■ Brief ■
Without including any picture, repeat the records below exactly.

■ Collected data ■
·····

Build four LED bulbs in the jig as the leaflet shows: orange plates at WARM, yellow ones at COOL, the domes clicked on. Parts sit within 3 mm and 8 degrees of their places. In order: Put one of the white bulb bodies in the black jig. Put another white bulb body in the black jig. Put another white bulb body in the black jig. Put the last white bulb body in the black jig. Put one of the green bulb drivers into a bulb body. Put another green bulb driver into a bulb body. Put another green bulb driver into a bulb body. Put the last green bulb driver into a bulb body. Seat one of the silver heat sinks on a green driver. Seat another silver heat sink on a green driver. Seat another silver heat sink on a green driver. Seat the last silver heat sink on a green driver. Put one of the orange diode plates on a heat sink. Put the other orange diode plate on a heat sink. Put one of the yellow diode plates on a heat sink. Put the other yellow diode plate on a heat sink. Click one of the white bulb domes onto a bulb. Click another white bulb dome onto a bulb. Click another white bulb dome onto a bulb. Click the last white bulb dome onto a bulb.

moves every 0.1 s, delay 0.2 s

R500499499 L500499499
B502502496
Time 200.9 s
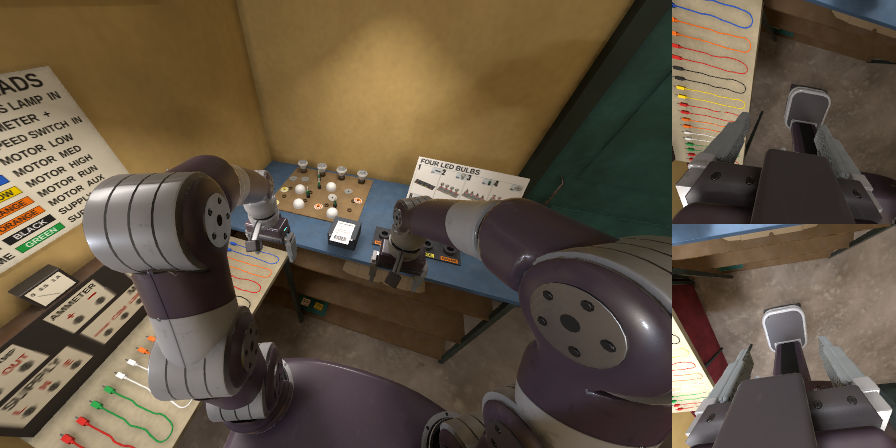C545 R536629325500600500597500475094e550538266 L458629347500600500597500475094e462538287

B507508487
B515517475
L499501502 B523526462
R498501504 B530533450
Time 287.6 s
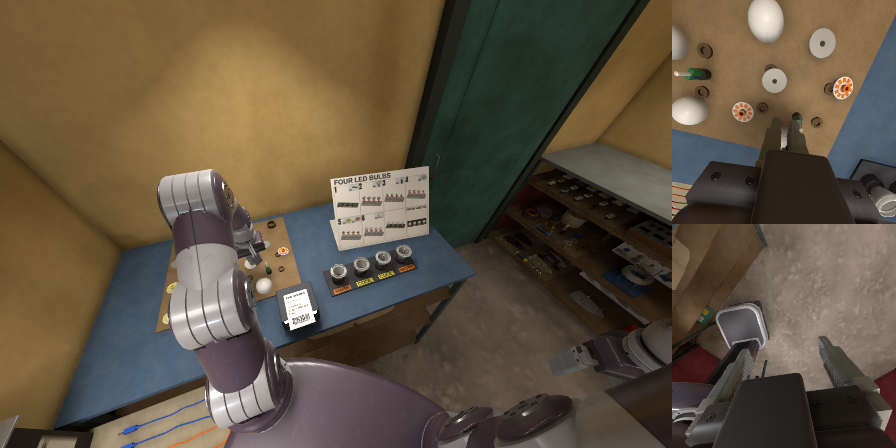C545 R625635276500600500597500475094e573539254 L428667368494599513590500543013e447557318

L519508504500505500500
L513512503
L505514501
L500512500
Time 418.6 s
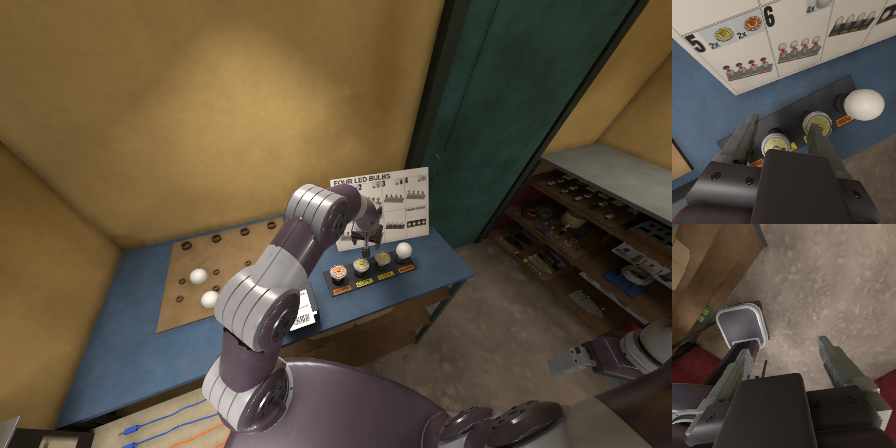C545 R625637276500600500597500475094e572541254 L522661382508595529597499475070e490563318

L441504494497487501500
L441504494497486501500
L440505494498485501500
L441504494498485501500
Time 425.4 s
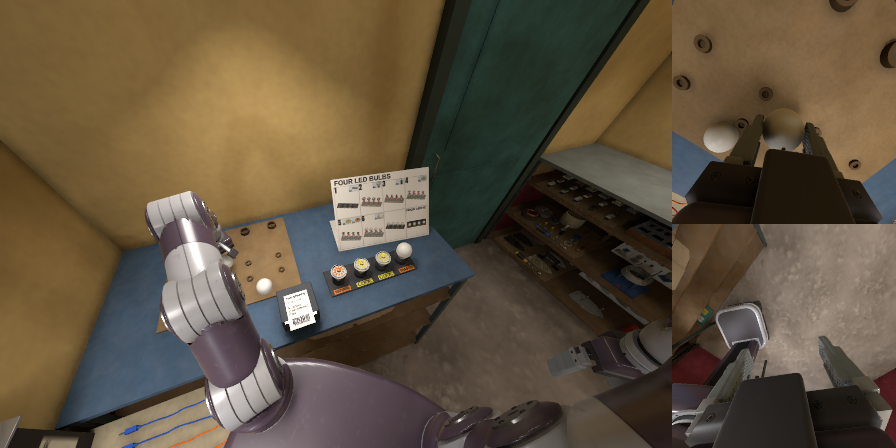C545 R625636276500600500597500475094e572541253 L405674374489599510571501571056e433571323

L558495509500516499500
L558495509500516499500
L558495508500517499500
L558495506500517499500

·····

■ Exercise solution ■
Build four LED bulbs in the jig as the leaflet shows: orange plates at WARM, yellow ones at COOL, the domes clicked on. Parts sit within 3 mm and 8 degrees of their places. In order: Put one of the white bulb bodies in the black jig. Put another white bulb body in the black jig. Put another white bulb body in the black jig. Put the last white bulb body in the black jig. Put one of the green bulb drivers into a bulb body. Put another green bulb driver into a bulb body. Put another green bulb driver into a bulb body. Put the last green bulb driver into a bulb body. Seat one of the silver heat sinks on a green driver. Seat another silver heat sink on a green driver. Seat another silver heat sink on a green driver. Seat the last silver heat sink on a green driver. Put one of the orange diode plates on a heat sink. Put the other orange diode plate on a heat sink. Put one of the yellow diode plates on a heat sink. Put the other yellow diode plate on a heat sink. Click one of the white bulb domes onto a bulb. Click another white bulb dome onto a bulb. Click another white bulb dome onto a bulb. Click the last white bulb dome onto a bulb.

moves every 0.1 s, delay 0.2 s

R500499499 L500499499
B502502496
Time 200.9 s
C545 R536629325500600500597500475094e550538266 L458629347500600500597500475094e462538287

B507508487
B515517475
L499501502 B523526462
R498501504 B530533450
Time 287.6 s
C545 R625635276500600500597500475094e573539254 L428667368494599513590500543013e447557318

L519508504500505500500
L513512503
L505514501
L500512500
Time 418.6 s
C545 R625637276500600500597500475094e572541254 L522661382508595529597499475070e490563318

L441504494497487501500
L441504494497486501500
L440505494498485501500
L441504494498485501500
Time 425.4 s
C545 R625636276500600500597500475094e572541253 L405674374489599510571501571056e433571323

L558495509500516499500
L558495509500516499500
L558495508500517499500
L558495506500517499500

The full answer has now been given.